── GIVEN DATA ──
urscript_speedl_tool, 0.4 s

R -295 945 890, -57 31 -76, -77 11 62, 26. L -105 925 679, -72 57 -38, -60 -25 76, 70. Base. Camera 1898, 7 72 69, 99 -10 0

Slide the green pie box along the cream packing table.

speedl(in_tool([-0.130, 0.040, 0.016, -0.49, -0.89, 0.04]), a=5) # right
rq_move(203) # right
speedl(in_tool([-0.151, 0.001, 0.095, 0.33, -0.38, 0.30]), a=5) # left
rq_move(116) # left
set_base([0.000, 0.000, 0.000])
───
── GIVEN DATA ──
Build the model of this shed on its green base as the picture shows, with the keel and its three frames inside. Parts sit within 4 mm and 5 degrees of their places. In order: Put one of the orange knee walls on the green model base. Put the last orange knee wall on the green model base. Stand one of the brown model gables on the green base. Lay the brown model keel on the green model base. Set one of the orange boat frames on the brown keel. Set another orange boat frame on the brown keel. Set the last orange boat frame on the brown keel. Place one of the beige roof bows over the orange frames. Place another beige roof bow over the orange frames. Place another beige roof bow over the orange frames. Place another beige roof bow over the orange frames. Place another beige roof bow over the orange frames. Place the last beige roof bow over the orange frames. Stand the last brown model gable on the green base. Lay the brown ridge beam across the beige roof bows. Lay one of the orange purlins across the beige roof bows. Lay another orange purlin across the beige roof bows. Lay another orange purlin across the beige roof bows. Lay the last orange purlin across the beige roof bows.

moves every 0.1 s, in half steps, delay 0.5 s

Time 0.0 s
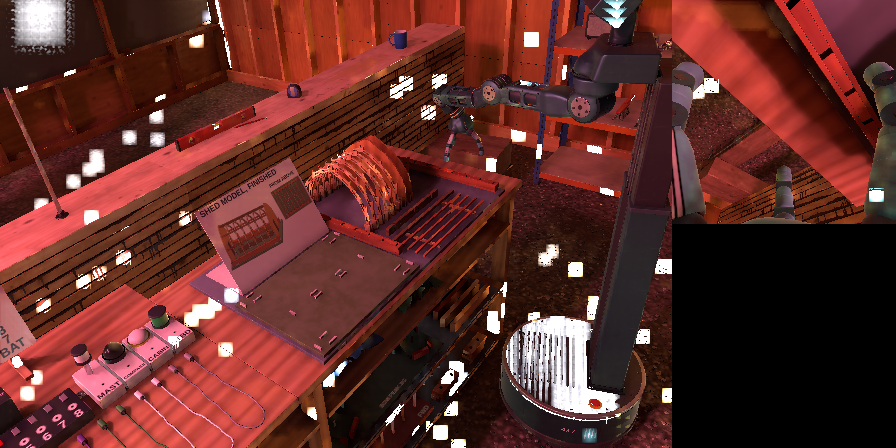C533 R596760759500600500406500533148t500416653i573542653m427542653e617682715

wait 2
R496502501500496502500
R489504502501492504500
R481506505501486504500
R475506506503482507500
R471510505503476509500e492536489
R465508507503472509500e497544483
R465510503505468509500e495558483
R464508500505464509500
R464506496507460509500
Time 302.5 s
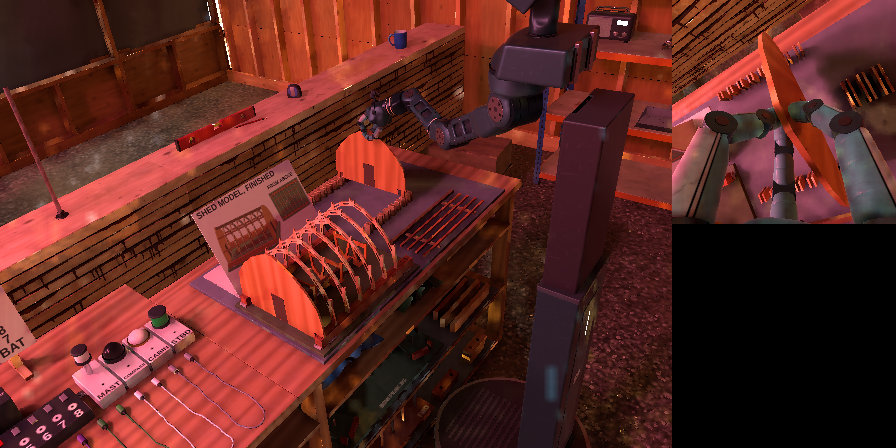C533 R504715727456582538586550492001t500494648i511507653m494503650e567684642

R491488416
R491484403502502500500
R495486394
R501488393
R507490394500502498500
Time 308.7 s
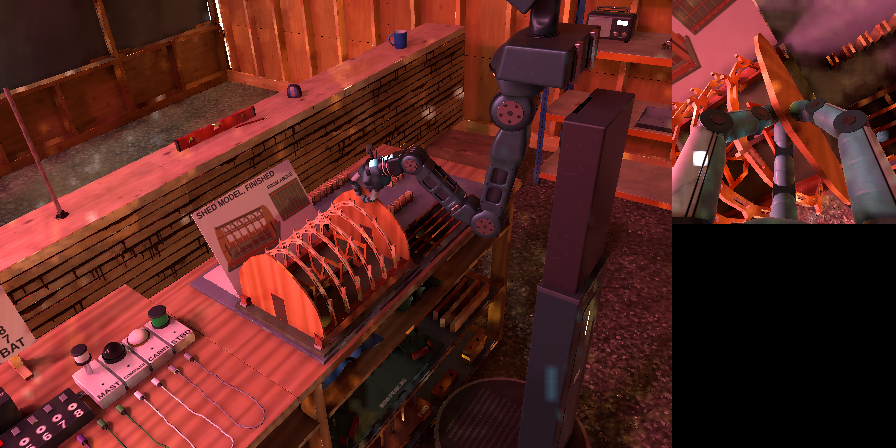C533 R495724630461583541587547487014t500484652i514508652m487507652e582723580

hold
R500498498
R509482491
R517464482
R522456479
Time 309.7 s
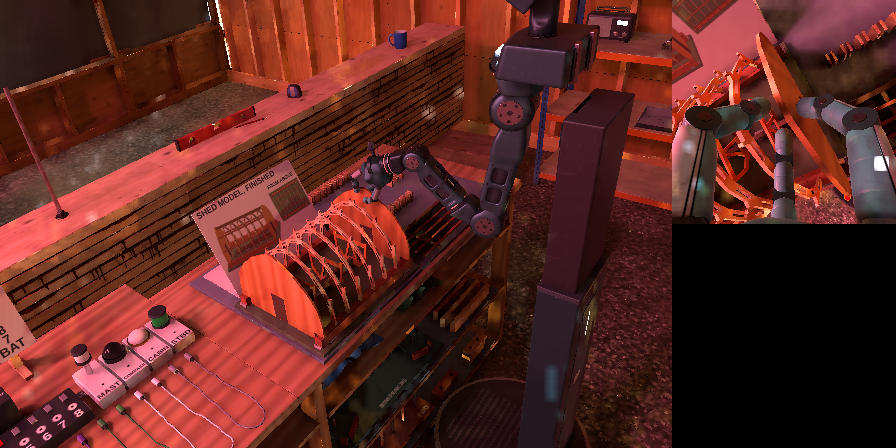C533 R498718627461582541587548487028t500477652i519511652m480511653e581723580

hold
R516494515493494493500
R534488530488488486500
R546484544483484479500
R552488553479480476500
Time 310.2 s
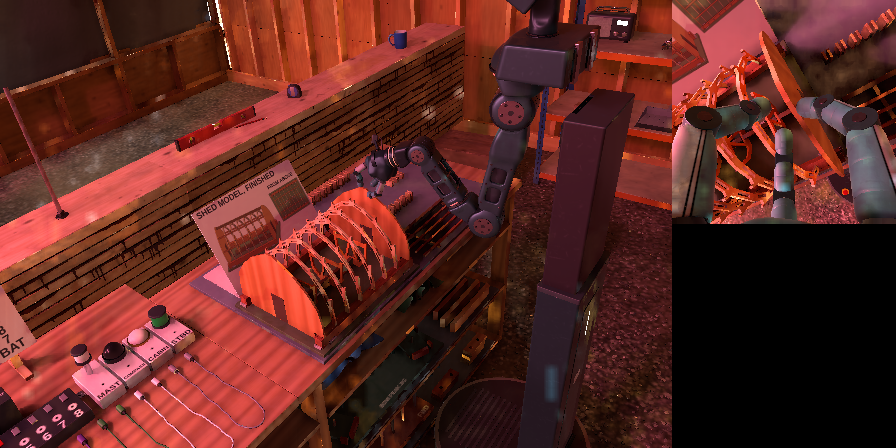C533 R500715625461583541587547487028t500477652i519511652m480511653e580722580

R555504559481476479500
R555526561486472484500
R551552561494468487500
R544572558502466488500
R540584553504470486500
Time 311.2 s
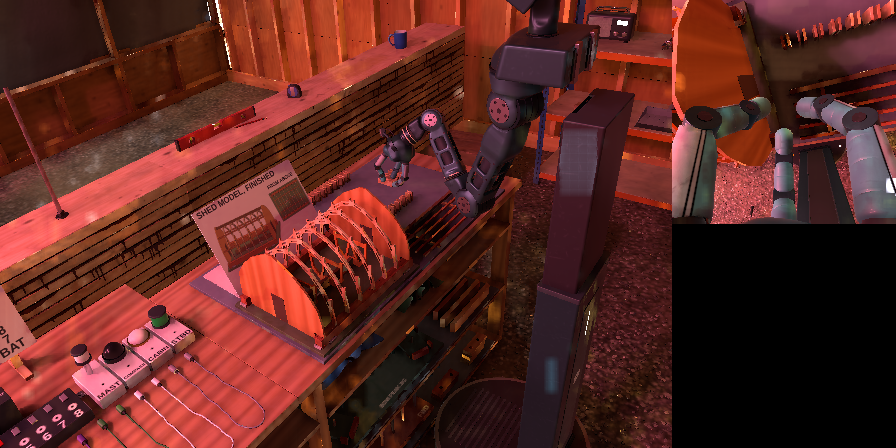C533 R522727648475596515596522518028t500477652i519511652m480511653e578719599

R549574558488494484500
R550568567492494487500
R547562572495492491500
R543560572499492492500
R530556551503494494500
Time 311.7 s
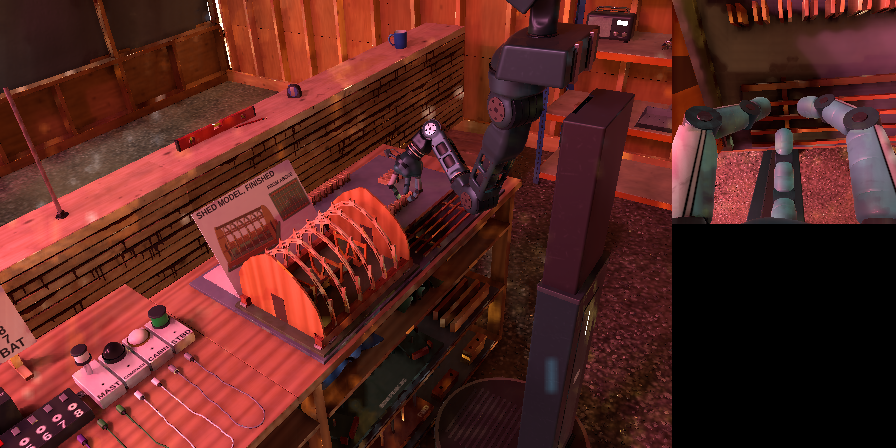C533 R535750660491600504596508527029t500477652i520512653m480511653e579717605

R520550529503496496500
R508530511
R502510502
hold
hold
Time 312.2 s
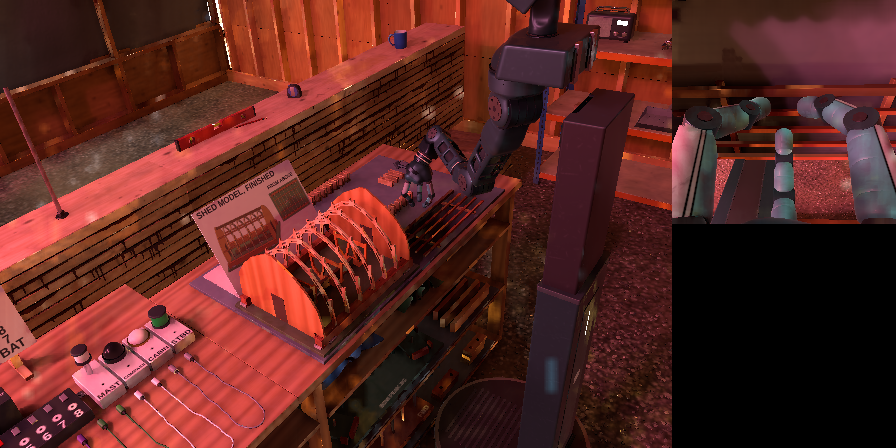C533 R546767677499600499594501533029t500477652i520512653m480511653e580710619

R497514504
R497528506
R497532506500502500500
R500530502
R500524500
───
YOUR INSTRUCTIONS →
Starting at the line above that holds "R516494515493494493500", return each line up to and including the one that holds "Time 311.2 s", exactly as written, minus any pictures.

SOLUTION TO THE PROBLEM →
R516494515493494493500
R534488530488488486500
R546484544483484479500
R552488553479480476500
Time 310.2 s
C533 R500715625461583541587547487028t500477652i519511652m480511653e580722580

R555504559481476479500
R555526561486472484500
R551552561494468487500
R544572558502466488500
R540584553504470486500
Time 311.2 s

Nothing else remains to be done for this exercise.